Но не только из этих земель и столов состояла Русская земля. Главным в ней был тот порядок, за который прочно держались князья, бояре, церковники и богатые купцы. И в основе этого порядка лежало обладание землями, лесами, угодьями и постепенное, но уверенное закабаление смердов, сидевших на этих землях, пользовавшихся этими лесами, угодьями. Вчера ещё свободный человек на свободной земле, сегодня смерд оказывался под рукой князя, объявившего земли верви[2] своими, или боярина, или дружинника, получившего от князя за службу и разные услуги права на эти земли, и начиналась для смерда новая, зависимая от господина жизнь, начинались платежи, дани, работы. В этот охраняемый со всея силой княжеской власти порядок входило и ведение князьями, боярами, дружинниками, церковниками собственного барского хозяйства; усадьбы киевских, новгородских, черниговских, переяславских, смоленских и других бояр, княжеских дружинников, отцов церкви охватывали всю Русь, и всюду под эти усадьбы, под барские поля брались лучшие смердьи земли. А самих смердов то силой, то за долг деньгами, семенами, скотом сильные люди заставляли работать на своих полях, пасти свой скот, исполнять многую другую работу. Под строгим надзором управителей-огнищан шла жизнь княжеских и боярских усадеб. А рядом с боярином-огнищанином стояли его помощники — тиуны, конюхи, сельские и ратайные старосты, следившие за полевой работой, разного рода сборщики платежей, рядовичи-мечники, ябедники, вирники и другие.

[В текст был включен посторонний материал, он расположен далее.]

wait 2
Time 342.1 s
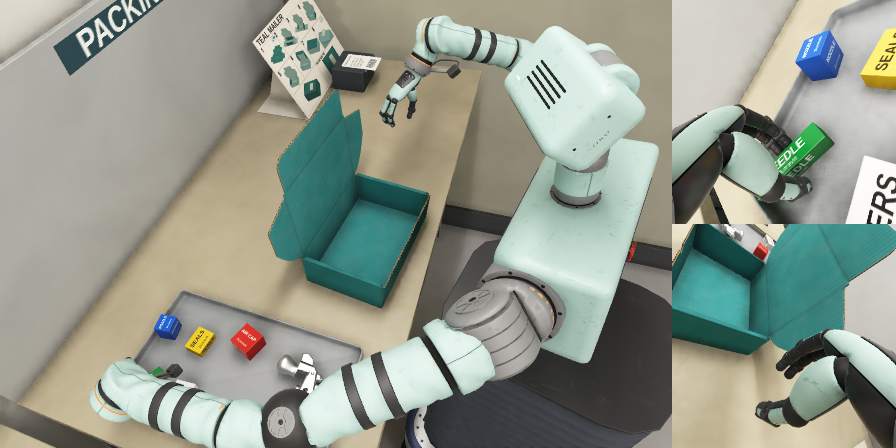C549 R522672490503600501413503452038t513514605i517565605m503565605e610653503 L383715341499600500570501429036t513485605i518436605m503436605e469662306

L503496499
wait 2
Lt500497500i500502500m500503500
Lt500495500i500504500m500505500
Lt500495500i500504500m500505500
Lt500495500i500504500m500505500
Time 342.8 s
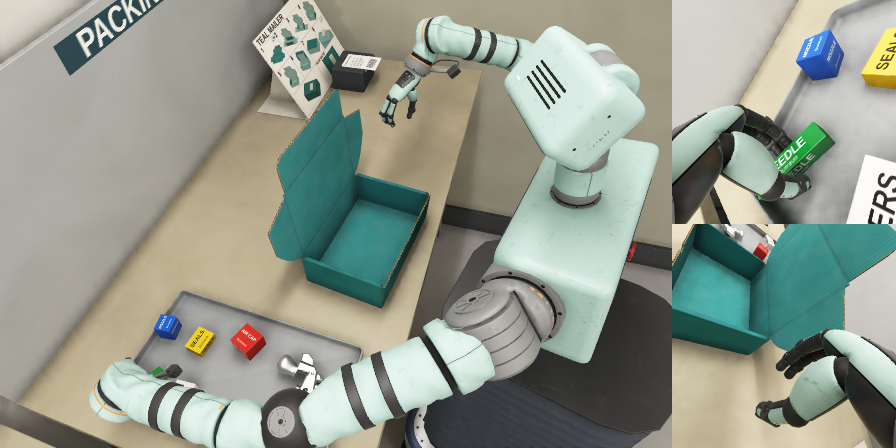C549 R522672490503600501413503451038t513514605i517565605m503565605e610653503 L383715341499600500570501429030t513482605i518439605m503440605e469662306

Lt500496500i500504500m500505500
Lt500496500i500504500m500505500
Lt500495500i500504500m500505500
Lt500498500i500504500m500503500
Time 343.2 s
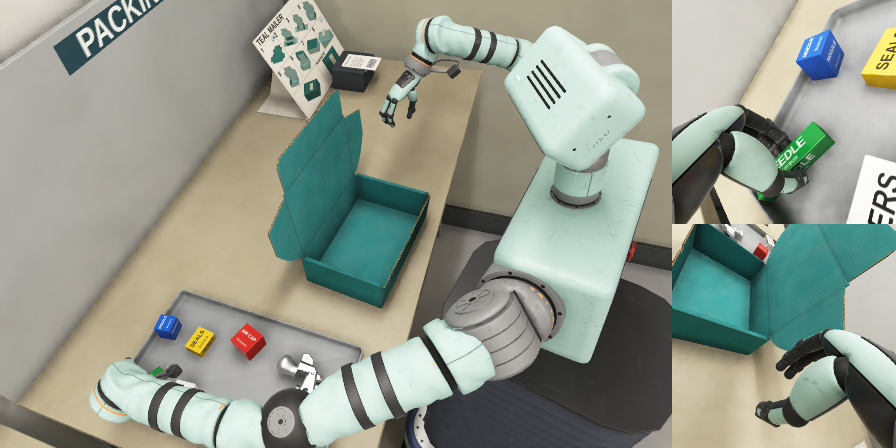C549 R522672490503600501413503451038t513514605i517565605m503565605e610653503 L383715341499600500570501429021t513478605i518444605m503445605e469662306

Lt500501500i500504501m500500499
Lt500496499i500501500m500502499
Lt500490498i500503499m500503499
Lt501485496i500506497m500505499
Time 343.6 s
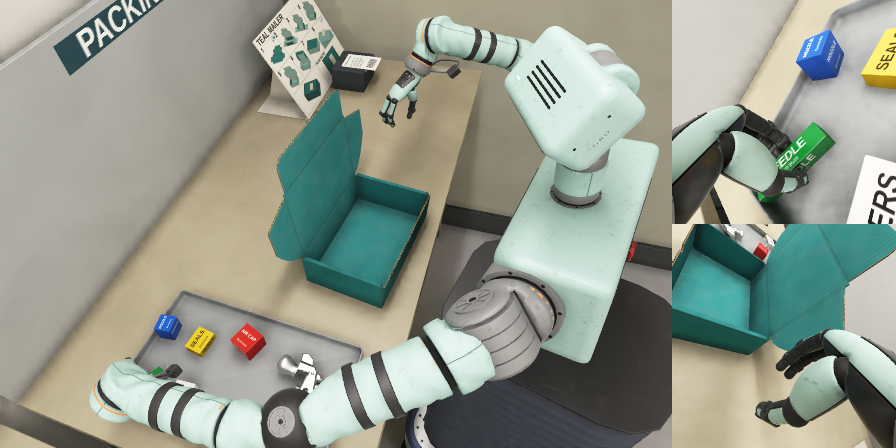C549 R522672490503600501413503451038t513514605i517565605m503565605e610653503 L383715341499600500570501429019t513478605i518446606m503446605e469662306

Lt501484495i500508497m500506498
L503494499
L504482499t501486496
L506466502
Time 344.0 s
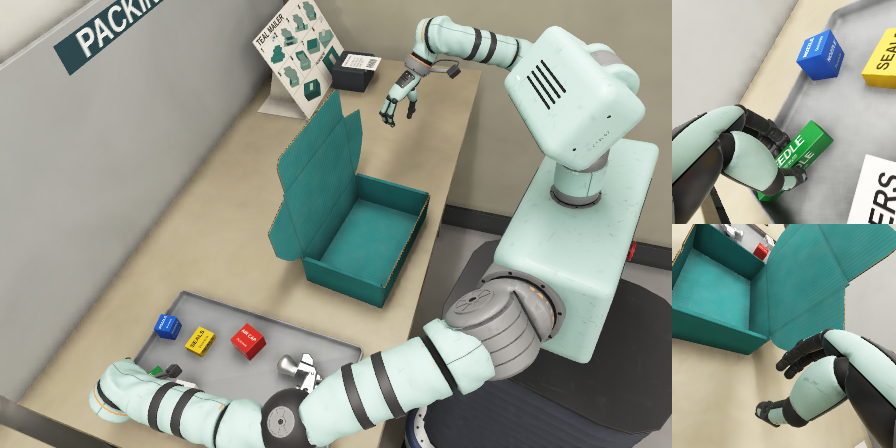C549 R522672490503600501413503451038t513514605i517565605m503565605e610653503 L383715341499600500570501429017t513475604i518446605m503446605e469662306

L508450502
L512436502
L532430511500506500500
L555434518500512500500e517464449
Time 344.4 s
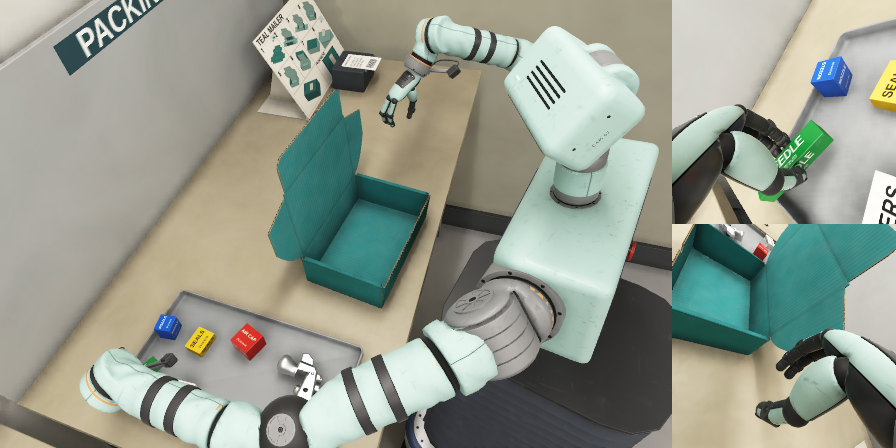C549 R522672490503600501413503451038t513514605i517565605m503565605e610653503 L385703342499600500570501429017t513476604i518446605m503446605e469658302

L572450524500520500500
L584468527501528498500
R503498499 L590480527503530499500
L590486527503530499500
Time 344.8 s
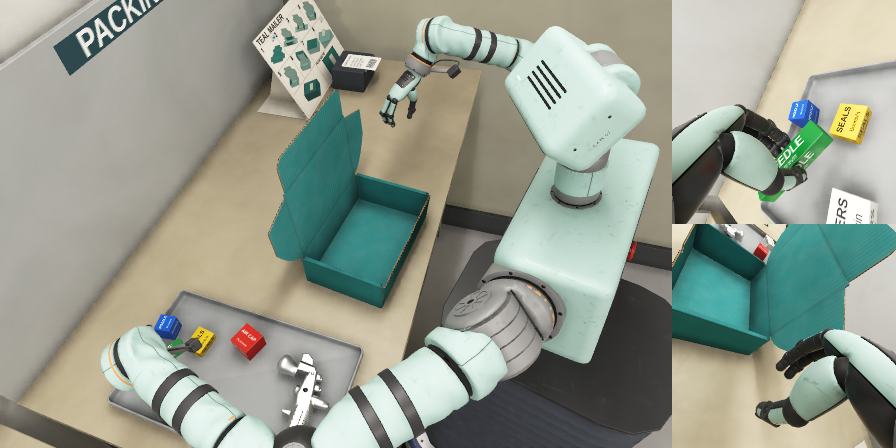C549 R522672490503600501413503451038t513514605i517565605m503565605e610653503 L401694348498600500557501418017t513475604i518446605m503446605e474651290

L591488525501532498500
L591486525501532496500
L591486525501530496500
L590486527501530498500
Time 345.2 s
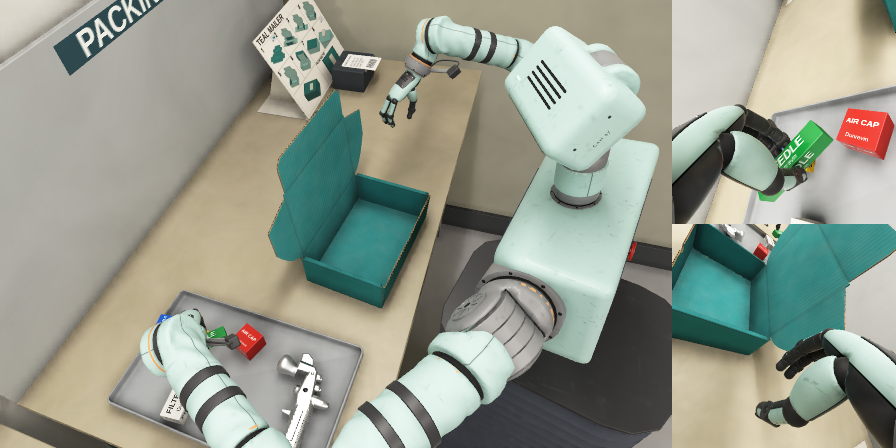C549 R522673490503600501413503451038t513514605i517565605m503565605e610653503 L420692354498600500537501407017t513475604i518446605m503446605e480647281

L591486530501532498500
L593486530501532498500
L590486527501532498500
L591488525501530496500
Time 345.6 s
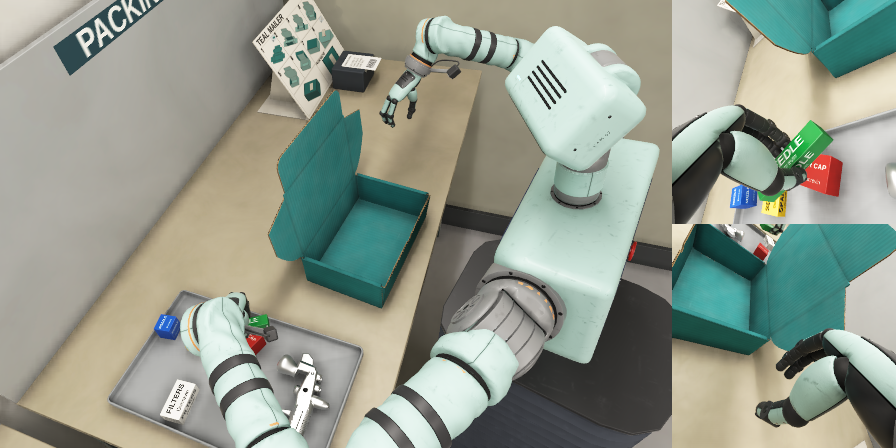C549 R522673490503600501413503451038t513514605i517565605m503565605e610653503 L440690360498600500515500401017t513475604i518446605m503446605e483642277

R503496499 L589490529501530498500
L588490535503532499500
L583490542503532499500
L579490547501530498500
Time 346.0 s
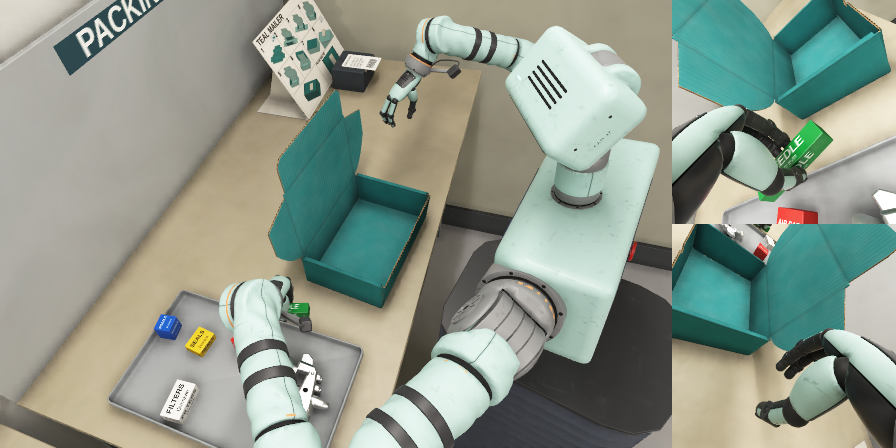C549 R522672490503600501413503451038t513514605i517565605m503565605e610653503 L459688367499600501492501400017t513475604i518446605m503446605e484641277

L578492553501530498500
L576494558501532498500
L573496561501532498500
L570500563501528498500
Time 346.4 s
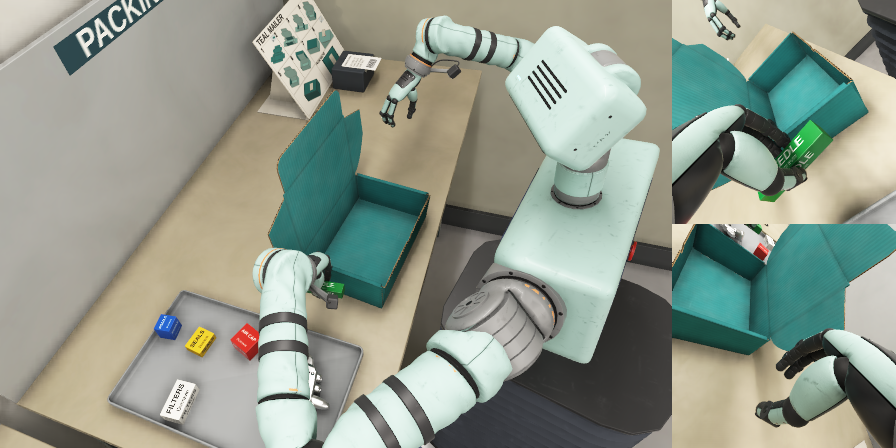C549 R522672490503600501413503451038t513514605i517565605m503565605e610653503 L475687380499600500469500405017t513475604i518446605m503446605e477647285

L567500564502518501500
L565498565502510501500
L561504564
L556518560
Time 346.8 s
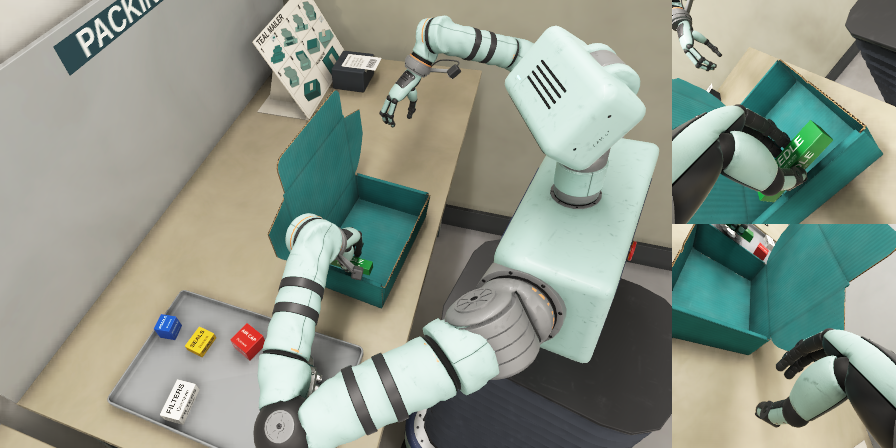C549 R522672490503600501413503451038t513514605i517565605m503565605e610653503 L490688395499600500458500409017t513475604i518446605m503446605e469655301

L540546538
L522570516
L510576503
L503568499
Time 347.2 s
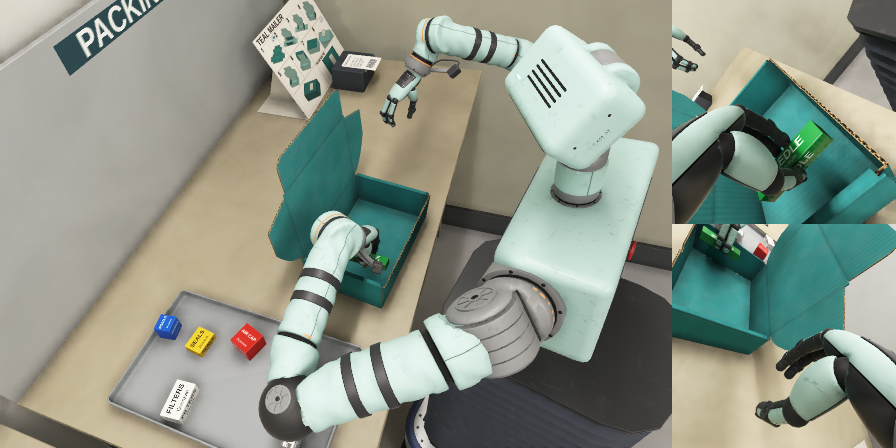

Этот порядок был для них их Русской землёй, совсем иной, чем она была для смердов, закупов, холопов, и за эту Русскую землю готовы были лить свою кровь, класть свои головы и степенные, поседевшие в междукняжеских хитростях и боевых походах бояре, и младшие дружинники, лишь вступившие на путь службы своему князю. Всё чаще раздавали земли с жившими на них смердами князья во владение своих слуг, а те, неся службу князю и обогащаясь, в свою очередь, раздавали земли уже своим слугам, вооружали их, вели в походы свои дружины, грозя при случае подняться и против дающей им руки.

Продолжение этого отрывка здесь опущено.